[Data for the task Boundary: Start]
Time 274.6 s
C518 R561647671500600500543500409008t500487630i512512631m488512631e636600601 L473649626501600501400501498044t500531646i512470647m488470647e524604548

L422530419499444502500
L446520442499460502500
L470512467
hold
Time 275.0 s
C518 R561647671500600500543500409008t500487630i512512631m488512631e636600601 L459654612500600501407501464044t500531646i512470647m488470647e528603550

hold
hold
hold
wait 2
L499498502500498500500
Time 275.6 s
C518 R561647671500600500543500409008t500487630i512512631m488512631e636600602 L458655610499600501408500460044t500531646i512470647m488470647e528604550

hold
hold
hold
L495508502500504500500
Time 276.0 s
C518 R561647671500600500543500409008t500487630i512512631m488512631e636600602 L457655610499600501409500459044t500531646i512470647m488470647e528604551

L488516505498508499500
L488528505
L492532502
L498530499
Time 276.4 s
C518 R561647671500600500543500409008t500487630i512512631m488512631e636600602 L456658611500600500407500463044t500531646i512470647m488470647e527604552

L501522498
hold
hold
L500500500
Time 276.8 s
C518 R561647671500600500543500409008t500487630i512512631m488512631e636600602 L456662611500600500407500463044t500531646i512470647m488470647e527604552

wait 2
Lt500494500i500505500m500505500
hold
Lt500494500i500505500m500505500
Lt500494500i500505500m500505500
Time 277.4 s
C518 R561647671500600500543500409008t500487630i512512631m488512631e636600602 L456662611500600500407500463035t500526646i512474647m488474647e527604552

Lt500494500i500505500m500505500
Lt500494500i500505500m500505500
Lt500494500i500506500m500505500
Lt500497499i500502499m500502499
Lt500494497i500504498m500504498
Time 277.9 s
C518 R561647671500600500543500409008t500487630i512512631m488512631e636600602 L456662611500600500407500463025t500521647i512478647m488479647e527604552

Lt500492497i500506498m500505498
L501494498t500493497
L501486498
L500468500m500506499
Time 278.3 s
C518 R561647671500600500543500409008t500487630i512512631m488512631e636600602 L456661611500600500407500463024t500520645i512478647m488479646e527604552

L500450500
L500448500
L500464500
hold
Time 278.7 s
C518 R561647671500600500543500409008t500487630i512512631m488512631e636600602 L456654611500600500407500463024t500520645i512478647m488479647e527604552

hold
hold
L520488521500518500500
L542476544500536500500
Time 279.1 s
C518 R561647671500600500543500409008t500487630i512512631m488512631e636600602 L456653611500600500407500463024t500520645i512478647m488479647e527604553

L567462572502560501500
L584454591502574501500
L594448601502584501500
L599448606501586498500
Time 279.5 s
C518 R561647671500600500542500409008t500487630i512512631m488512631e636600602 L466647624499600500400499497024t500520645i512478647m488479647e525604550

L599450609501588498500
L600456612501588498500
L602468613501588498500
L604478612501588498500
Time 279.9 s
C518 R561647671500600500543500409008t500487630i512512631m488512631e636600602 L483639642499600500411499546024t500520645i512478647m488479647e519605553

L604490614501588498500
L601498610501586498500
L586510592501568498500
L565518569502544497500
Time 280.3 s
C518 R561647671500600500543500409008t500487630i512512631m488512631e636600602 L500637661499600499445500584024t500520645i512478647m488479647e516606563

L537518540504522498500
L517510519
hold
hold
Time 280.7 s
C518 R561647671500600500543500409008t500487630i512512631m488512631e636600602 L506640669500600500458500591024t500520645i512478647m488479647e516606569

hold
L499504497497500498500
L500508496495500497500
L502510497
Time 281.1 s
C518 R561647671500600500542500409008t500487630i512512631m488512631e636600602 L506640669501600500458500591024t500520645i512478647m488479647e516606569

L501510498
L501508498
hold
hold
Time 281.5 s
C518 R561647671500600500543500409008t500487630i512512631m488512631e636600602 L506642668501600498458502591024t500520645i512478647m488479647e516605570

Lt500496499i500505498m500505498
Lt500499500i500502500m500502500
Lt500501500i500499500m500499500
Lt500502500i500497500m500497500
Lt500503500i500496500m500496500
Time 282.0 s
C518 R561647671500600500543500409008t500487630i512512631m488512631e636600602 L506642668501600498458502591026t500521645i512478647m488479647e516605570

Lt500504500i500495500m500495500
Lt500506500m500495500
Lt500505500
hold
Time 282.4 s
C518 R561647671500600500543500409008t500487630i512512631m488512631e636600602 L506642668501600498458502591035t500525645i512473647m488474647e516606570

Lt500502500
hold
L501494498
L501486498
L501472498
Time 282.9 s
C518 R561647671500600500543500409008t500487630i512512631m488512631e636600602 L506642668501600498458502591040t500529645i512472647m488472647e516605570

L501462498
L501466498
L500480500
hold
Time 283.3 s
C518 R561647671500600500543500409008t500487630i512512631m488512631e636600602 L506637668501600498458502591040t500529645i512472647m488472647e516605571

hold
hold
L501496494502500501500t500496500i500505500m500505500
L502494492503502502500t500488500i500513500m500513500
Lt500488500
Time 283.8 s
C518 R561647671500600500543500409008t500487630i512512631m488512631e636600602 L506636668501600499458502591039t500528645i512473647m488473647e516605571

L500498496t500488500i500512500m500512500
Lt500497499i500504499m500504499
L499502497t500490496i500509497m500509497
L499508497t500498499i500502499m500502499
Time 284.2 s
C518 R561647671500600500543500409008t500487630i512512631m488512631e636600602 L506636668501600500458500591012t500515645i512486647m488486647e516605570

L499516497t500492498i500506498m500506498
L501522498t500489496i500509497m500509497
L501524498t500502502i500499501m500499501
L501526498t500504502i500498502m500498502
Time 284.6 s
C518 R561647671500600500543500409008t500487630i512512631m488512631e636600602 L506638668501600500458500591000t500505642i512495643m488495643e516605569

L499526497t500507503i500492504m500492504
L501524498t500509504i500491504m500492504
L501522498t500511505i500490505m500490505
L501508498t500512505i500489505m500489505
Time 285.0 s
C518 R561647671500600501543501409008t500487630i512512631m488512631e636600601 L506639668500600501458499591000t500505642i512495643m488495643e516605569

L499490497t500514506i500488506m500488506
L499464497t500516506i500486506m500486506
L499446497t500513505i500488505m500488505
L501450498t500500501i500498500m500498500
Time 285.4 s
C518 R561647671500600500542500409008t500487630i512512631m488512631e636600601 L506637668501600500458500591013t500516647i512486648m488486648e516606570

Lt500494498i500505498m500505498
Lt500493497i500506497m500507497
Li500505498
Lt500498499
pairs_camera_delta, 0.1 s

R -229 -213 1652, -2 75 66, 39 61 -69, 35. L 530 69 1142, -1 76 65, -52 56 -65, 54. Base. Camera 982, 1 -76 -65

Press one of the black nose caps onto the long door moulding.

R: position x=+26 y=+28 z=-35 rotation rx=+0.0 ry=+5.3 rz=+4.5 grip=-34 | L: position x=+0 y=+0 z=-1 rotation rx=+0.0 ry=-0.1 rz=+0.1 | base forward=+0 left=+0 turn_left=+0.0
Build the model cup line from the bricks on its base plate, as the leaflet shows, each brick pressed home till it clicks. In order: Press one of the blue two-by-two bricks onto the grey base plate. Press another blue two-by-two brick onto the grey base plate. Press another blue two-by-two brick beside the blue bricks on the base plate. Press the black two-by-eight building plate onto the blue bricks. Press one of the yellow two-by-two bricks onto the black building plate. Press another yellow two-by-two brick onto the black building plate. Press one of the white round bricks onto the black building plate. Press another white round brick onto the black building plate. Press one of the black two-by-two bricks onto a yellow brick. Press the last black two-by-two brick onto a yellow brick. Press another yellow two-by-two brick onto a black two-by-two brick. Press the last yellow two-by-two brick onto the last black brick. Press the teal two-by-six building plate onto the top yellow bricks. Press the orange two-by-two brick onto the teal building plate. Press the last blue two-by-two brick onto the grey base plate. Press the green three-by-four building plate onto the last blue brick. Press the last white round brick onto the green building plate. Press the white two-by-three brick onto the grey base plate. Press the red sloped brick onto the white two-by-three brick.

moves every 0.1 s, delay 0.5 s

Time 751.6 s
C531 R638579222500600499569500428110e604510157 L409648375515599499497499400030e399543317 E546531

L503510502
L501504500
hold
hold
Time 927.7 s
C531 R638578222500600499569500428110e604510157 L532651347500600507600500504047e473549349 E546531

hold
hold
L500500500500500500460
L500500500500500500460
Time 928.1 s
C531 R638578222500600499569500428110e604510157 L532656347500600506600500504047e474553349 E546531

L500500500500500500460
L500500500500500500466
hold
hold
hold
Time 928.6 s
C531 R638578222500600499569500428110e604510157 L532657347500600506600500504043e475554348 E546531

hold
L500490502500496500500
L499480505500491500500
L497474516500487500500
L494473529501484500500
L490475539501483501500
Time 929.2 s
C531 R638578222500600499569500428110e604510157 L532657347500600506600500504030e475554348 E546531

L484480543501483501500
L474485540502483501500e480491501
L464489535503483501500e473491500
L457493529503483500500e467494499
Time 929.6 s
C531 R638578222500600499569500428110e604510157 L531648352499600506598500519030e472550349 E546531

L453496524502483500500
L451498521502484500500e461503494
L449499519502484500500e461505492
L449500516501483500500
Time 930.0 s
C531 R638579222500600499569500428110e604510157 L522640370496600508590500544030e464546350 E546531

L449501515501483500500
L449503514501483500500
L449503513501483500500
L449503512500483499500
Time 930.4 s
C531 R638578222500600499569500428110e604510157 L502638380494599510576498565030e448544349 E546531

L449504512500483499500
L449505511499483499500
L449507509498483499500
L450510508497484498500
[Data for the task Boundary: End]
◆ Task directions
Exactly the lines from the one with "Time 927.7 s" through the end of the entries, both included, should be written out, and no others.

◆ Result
Time 927.7 s
C531 R638578222500600499569500428110e604510157 L532651347500600507600500504047e473549349 E546531

hold
hold
L500500500500500500460
L500500500500500500460
Time 928.1 s
C531 R638578222500600499569500428110e604510157 L532656347500600506600500504047e474553349 E546531

L500500500500500500460
L500500500500500500466
hold
hold
hold
Time 928.6 s
C531 R638578222500600499569500428110e604510157 L532657347500600506600500504043e475554348 E546531

hold
L500490502500496500500
L499480505500491500500
L497474516500487500500
L494473529501484500500
L490475539501483501500
Time 929.2 s
C531 R638578222500600499569500428110e604510157 L532657347500600506600500504030e475554348 E546531

L484480543501483501500
L474485540502483501500e480491501
L464489535503483501500e473491500
L457493529503483500500e467494499
Time 929.6 s
C531 R638578222500600499569500428110e604510157 L531648352499600506598500519030e472550349 E546531

L453496524502483500500
L451498521502484500500e461503494
L449499519502484500500e461505492
L449500516501483500500
Time 930.0 s
C531 R638579222500600499569500428110e604510157 L522640370496600508590500544030e464546350 E546531

L449501515501483500500
L449503514501483500500
L449503513501483500500
L449503512500483499500
Time 930.4 s
C531 R638578222500600499569500428110e604510157 L502638380494599510576498565030e448544349 E546531

L449504512500483499500
L449505511499483499500
L449507509498483499500
L450510508497484498500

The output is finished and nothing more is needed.